Developing high performance applications requires a combination of compiler features, libraries of optimized functions, and tools for performance analysis. The Performance Analyzer manual describes the tools that are available to help you assess the performance of your code, identify potential performance problems, and locate the part of the code where the problems occur.
For information on starting the Performance Analyzer from the Integrated Development Environment (IDE), see the Performance Analyzer Readme, which is available through the documentation index at /installation_directory/docs/index.html. The default installation directory on Solaris platforms is /opt/SUNWspro. The default installation directory on Linux platforms is /opt/sun/sunstudio12. If the Sun Studio 12 compilers and tools are not installed in the /opt directory, ask your system administrator for the equivalent path on your system.
This manual describes the Collector and Performance Analyzer, a pair of Sun Studio tools that you use to collect and analyze performance data for your application. Both tools can be used from the command line or from a graphical user interface.
The Collector and Performance Analyzer are designed for use by any software developer, even if performance tuning is not the developer’s main responsibility. These tools provide a more flexible, detailed, and accurate analysis than the commonly used profiling tools prof and gprof, and are not subject to an attribution error in gprof.
The Collector and Performance Analyzer tools help to answer the following kinds of questions:
How much of the available resources does the program consume?
Which functions or load objects are consuming the most resources?
Which source lines and instructions are responsible for resource consumption?
How did the program arrive at this point in the execution?
Which resources are being consumed by a function or load object?
The Collector tool collects performance data using a statistical method called profiling and by tracing function calls. The data can include call stacks, microstate accounting information, thread synchronization delay data, hardware counter overflow data, Message Passing Interface (MPI) function call data, memory allocation data, and summary information for the operating system and the process. The Collector can collect all kinds of data for C, C++ and Fortran programs, and it can collect profiling data for applications written in the JavaTM programming language. It can collect data for dynamically-generated functions and for descendant processes. See Chapter 2, Performance Data for information about the data collected and Chapter 3, Collecting Performance Data for detailed information about the Collector. The Collector can be run from the Performance Analyzer GUI, from the IDE, from the dbx command line tool, and using the collect command.

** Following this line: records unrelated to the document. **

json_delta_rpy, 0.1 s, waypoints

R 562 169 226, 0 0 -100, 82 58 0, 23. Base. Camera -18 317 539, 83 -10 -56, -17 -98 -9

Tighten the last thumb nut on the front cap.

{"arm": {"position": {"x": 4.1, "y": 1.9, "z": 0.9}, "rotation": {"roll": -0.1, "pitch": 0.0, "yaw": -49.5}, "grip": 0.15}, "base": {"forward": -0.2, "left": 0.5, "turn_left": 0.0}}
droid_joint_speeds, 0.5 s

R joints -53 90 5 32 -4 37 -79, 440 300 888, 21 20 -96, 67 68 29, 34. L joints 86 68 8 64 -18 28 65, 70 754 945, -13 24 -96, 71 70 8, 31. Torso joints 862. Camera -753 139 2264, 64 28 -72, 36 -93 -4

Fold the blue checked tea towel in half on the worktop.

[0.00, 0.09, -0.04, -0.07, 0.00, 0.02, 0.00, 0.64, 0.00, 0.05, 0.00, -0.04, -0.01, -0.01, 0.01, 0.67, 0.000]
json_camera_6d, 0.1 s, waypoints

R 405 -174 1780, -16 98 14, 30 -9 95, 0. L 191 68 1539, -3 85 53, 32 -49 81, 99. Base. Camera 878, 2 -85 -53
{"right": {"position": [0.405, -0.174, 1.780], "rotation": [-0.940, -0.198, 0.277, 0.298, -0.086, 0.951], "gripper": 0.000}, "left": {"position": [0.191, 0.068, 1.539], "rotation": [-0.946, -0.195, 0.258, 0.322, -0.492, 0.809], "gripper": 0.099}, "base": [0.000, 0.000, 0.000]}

The Performance Analyzer tool displays the data recorded by the Collector, so that you can examine the information. The Performance Analyzer processes the data and displays various metrics of performance at the level of the program, the functions, the source lines, and the instructions. These metrics are classed into five groups:
Clock profiling metrics
Hardware counter metrics
Synchronization delay metrics
Memory allocation metrics
MPI tracing metrics
The Performance Analyzer also displays the raw data in a graphical format as a function of time. The Performance Analyzer can create a mapfile that you can use to change the order of function loading in the program’s address space, to improve performance.

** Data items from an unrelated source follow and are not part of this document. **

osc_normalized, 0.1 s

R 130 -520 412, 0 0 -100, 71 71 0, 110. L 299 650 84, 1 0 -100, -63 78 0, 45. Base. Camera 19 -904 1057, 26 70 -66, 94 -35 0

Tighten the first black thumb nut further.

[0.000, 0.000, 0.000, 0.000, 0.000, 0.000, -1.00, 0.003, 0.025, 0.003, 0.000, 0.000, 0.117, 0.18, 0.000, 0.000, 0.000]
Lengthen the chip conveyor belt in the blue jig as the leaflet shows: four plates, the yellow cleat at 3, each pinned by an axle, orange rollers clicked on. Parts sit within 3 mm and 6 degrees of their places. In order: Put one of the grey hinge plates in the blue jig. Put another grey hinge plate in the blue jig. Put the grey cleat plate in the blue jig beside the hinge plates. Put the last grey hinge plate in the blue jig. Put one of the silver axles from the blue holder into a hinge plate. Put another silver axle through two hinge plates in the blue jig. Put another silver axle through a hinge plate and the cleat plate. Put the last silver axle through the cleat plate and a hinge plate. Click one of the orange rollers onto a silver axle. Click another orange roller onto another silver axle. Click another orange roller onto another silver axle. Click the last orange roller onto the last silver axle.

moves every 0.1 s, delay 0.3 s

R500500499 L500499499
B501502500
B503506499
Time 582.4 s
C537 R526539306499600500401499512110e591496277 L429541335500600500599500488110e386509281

See Chapter 4, The Performance Analyzer Tool and the online help in the IDE or the Performance Analyzer GUI for detailed information about the Performance Analyzer.
Chapter 5, Kernel Profiling describes how you can use the Sun Studio performance tools to profile the kernel while the SolarisTM Operating System (Solaris OS) is running a load.
Chapter 6, The er_print Command Line Performance Analysis Tool describes how to use the er_print command line interface to analyze the data collected by the Collector.
Chapter 7, Understanding the Performance Analyzer and Its Data discusses topics related to understanding the performance analyzer and its data, including: how data collection works, interpreting performance metrics, call stacks and program execution, and annotated code listings. Annotated source code listings and disassembly code listings that include compiler commentary but do not include performance data can be viewed with the er_src utility (see Chapter 9, Manipulating Experiments for more information).
Chapter 8, Understanding Annotated Source and Disassembly Data provides an understanding of the annotated source and disassembly, providing explanations about the different types of index lines and compiler commentary that the Performance Analyzer displays.
Chapter 9, Manipulating Experiments describes how to copy, move, delete, archive, and export experiments.
The er_print utility presents in plain text all the displays that are presented by the Performance Analyzer, with the exception of the Timeline display.
The Sun Studio software includes an additional profiling tool called tcov, which generates exact counts of the number of times each statement in a program is executed. See the tcov(1) man page for more information about this tool.
The following is a brief overview of the Performance Analyzer window. See Chapter 4, The Performance Analyzer Tool and the online help for a complete and detailed discussion of the functionality and features of the tabs discussed below.
The Performance Analyzer window consists of a multi-tabbed display, with a menu bar and a toolbar. The tab that is displayed when the Performance Analyzer is started shows a list of functions for the program with exclusive and inclusive metrics for each function. The list can be filtered by load object, by thread, by lightweight process (LWP), by CPU, and by time slice.
For a selected function, another tab displays the callers and callees of the function. This tab can be used to navigate the call tree—in search of high metric values, for example.
Two other tabs display source code that is annotated line-by-line with performance metrics and interleaved with compiler commentary, and disassembly code that is annotated with metrics for each instruction and interleaved with both source code and compiler commentary if they are available.
The performance data is displayed as a function of time in another tab.
Other tabs show details of the experiments and load objects, summary information for a function, memory leaks, and statistics for the process.
Other tabs show Index Objects, Memory Objects, Data Objects, Data Layout, Lines, and PCs. See the Analyzer Data Displays for more information about each tab.
For experiments that have recorded Thread Analyzer data, tabs for data Races and Deadlocks are also available. Tabs are shown only if the loaded experiments have data supporting them.
See the Sun Studio 12: Thread Analyzer User’s Guide for more information about Thread Analyzer.
You can navigate the Performance Analyzer from the keyboard as well as with a mouse.
The Solaris OS has long provided two standard UNIX® profiling tools prof and gprof. The prof utility generates a statistical profile of the CPU time used by a program and an exact count of the number of times each function is entered. The gprof utility generates a statistical profile of the CPU time used by a program, along with an exact count of the number of times each function is entered and the number of times each arc (caller-callee pair) in the program’s call graph is traversed. These tools, while useful for simple programs, are not adequate for tuning complex programs. See the prof(1) and gprof(1) man pages for more information about these standard tools.